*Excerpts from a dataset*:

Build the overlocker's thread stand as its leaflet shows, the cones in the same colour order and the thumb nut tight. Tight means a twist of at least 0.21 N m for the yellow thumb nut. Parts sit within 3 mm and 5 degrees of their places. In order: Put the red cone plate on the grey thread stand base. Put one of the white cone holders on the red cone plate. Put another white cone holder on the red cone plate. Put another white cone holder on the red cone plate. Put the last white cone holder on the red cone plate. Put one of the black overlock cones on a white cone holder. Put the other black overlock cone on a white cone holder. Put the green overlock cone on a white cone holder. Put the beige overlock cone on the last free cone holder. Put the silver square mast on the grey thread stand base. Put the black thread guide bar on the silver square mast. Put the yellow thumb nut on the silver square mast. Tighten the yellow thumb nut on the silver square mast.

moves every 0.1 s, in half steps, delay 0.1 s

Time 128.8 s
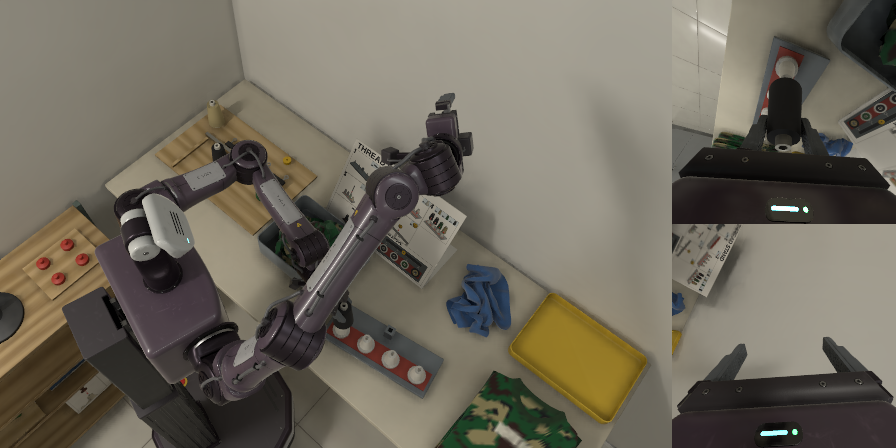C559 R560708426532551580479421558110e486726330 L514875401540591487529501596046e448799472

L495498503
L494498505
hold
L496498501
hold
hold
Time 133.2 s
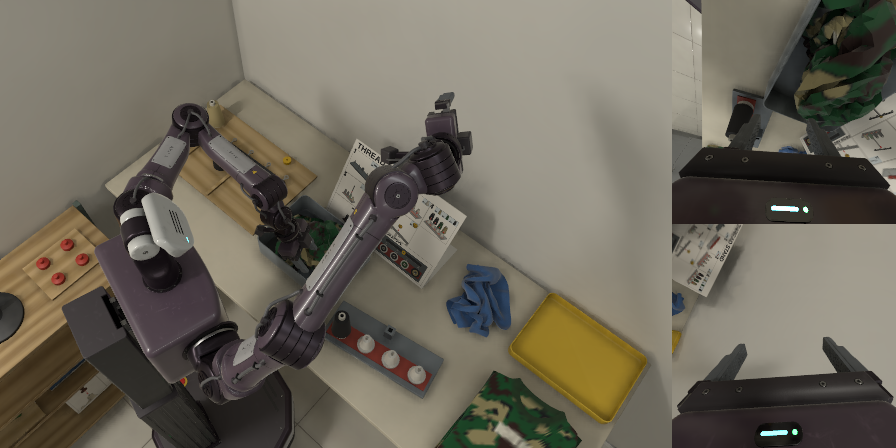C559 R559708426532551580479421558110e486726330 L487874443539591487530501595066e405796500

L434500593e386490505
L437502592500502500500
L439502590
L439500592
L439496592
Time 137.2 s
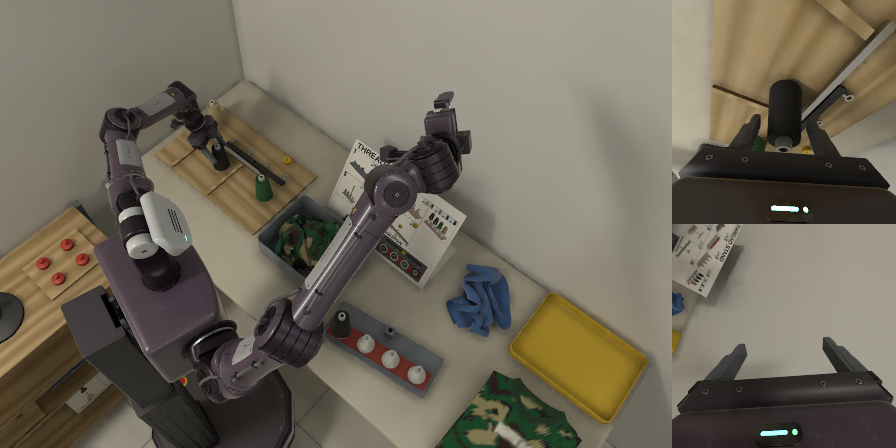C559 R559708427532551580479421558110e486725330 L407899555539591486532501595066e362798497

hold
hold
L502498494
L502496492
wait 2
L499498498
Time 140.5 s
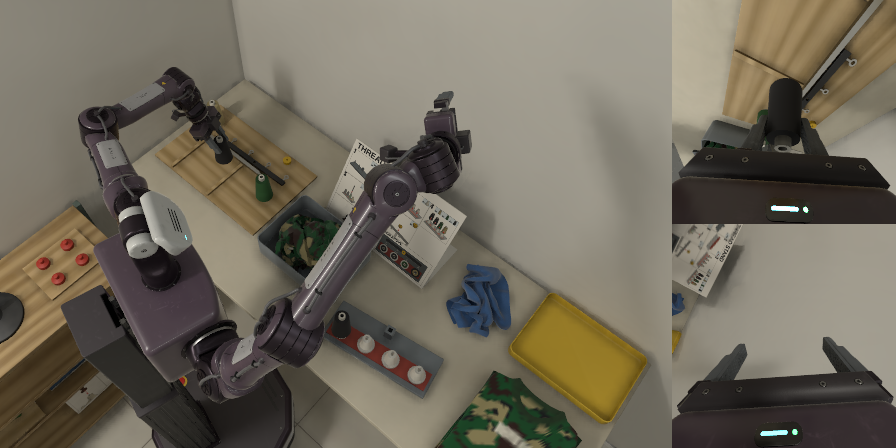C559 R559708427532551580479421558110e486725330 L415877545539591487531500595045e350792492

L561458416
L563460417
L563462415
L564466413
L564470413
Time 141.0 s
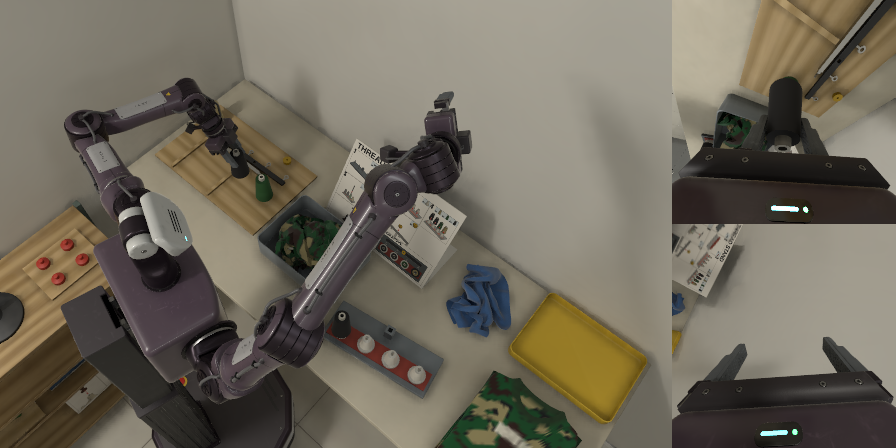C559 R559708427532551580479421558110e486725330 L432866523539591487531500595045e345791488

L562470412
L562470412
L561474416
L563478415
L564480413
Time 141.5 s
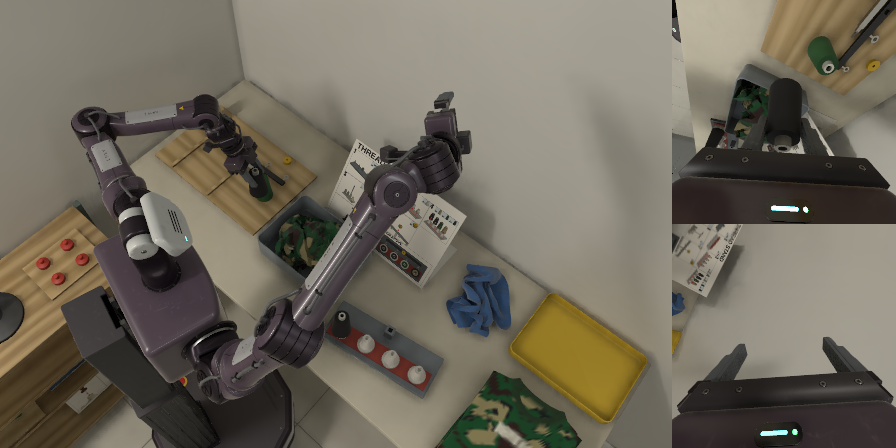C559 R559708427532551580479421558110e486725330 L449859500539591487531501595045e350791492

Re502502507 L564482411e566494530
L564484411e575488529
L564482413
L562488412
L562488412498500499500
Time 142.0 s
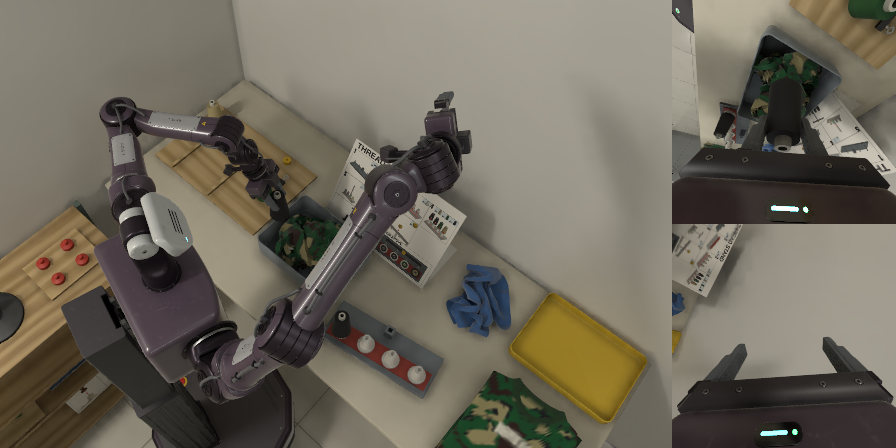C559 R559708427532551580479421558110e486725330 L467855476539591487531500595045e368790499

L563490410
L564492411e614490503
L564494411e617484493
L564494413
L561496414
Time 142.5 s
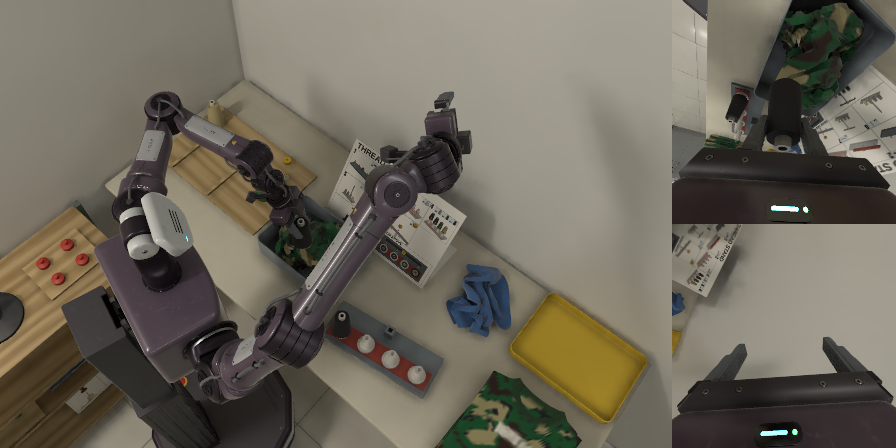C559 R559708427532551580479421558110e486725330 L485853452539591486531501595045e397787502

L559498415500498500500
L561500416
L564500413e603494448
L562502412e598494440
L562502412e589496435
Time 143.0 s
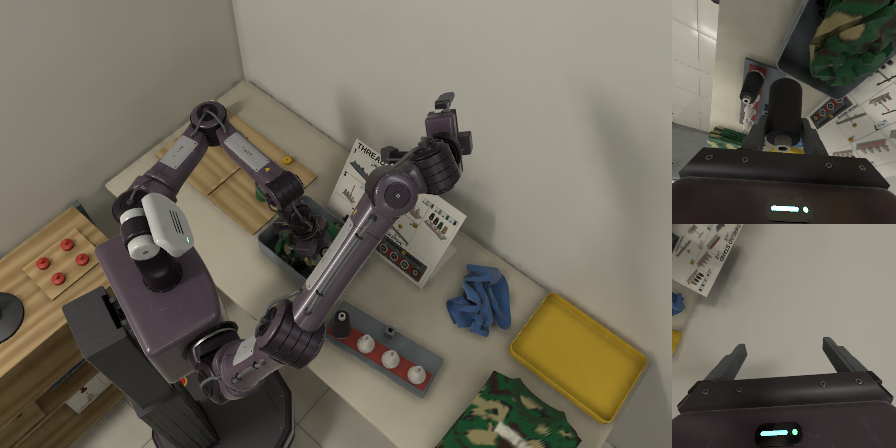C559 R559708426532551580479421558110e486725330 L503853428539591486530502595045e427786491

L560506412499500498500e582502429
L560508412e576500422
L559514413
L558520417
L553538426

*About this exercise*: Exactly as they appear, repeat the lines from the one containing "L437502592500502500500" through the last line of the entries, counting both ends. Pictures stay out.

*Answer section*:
L437502592500502500500
L439502590
L439500592
L439496592
Time 137.2 s
C559 R559708427532551580479421558110e486725330 L407899555539591486532501595066e362798497

hold
hold
L502498494
L502496492
wait 2
L499498498
Time 140.5 s
C559 R559708427532551580479421558110e486725330 L415877545539591487531500595045e350792492

L561458416
L563460417
L563462415
L564466413
L564470413
Time 141.0 s
C559 R559708427532551580479421558110e486725330 L432866523539591487531500595045e345791488

L562470412
L562470412
L561474416
L563478415
L564480413
Time 141.5 s
C559 R559708427532551580479421558110e486725330 L449859500539591487531501595045e350791492

Re502502507 L564482411e566494530
L564484411e575488529
L564482413
L562488412
L562488412498500499500
Time 142.0 s
C559 R559708427532551580479421558110e486725330 L467855476539591487531500595045e368790499

L563490410
L564492411e614490503
L564494411e617484493
L564494413
L561496414
Time 142.5 s
C559 R559708427532551580479421558110e486725330 L485853452539591486531501595045e397787502

L559498415500498500500
L561500416
L564500413e603494448
L562502412e598494440
L562502412e589496435
Time 143.0 s
C559 R559708426532551580479421558110e486725330 L503853428539591486530502595045e427786491

L560506412499500498500e582502429
L560508412e576500422
L559514413
L558520417
L553538426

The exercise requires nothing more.